6.2. Limitations and Future Research
Despite its contributions, this study also presents certain limitations, accompanied by suggestions for future research. Although the use of questionnaires is widely accepted in empirical and theoretical research (
Fachin, 2005;
Hair et al., 2005), some limitations are inherent to this method. Given that the questionnaire was administered online, it was not possible to control the conditions under which respondents completed it, which may affect the consistency and reliability of responses. Additionally, subjective interpretation of the questions could have introduced response variability. Furthermore, since this research was conducted within a defined time frame, it does not allow for longitudinal verification of changes that may have occurred after data collection and analysis.
Another limitation concerns the composition of the sample, which consisted predominantly of e-leaders from large organizations (with more than 250 employees), particularly within the technology, communication, and services sectors. This concentration may limit the generalizability of findings to other organizational contexts. Given that e-leadership has been shown to influence organizational competitiveness and digital effectiveness (
Hüsing et al., 2013), future studies should apply the SEC model to micro, small, and medium-sized enterprises, as well as to other industries, to better understand how e-competencies manifest and evolve across diverse settings. The SEC framework and the questionnaire developed here can serve as diagnostic and evaluative tools for such future inquiries.

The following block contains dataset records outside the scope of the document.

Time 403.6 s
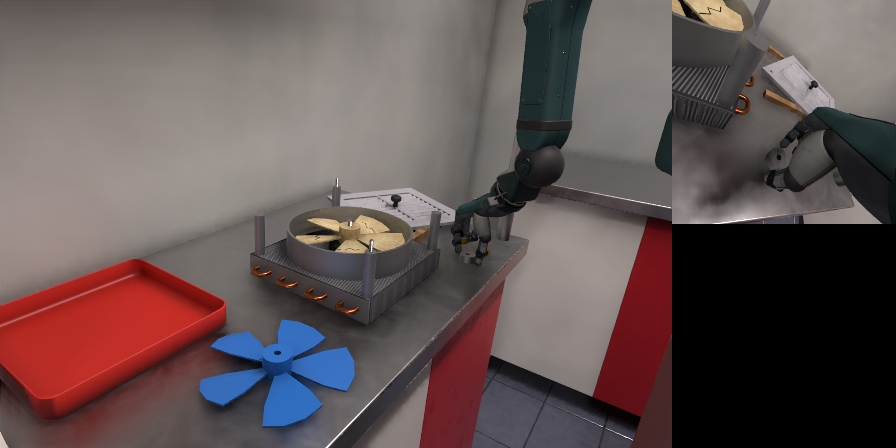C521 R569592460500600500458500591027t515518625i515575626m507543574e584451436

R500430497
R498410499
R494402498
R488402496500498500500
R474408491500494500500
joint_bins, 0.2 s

A second limitation lies in the relatively short period during which the survey was active, which, while sufficient for the study’s objectives, resulted in a limited number of responses. Future studies are encouraged to apply the same instrument over extended periods and through broader dissemination strategies, enabling larger and more representative samples. Expanding the sample size would allow for more robust analyses and enhance the validity and generalizability of findings, thereby contributing to the consolidation of e-leadership as a field of scientific study.
Finally, a third limitation pertains to the scope of the SEC model itself. In its original formulation, the model identifies six core competencies but does so in a relatively broad manner, focusing primarily on soft skills. Consequently, the questionnaire items reflect this emphasis, potentially overlooking more specific or technical aspects. Future research could expand upon the SEC model by incorporating additional dimensions or refining existing ones, particularly by integrating hard-skill components. For instance, within the e-tech dimension, future studies could assess proficiency in specific digital tools such as Excel, Power BI, project management software, or collaborative platforms, allowing for a more granular and market-aligned understanding of digital leadership capabilities.
Future research should explore the potential indirect effects by employing structural equation modelling (SEM) or mediation analysis to test whether E-Trust influences leadership effectiveness through its interaction with other competencies or contextual variables such as organizational culture. Additionally, qualitative studies could provide deeper insight into how trust is perceived and built in remote leadership contexts, particularly in cultures with high power distance or collectivist orientations, such as Portugal.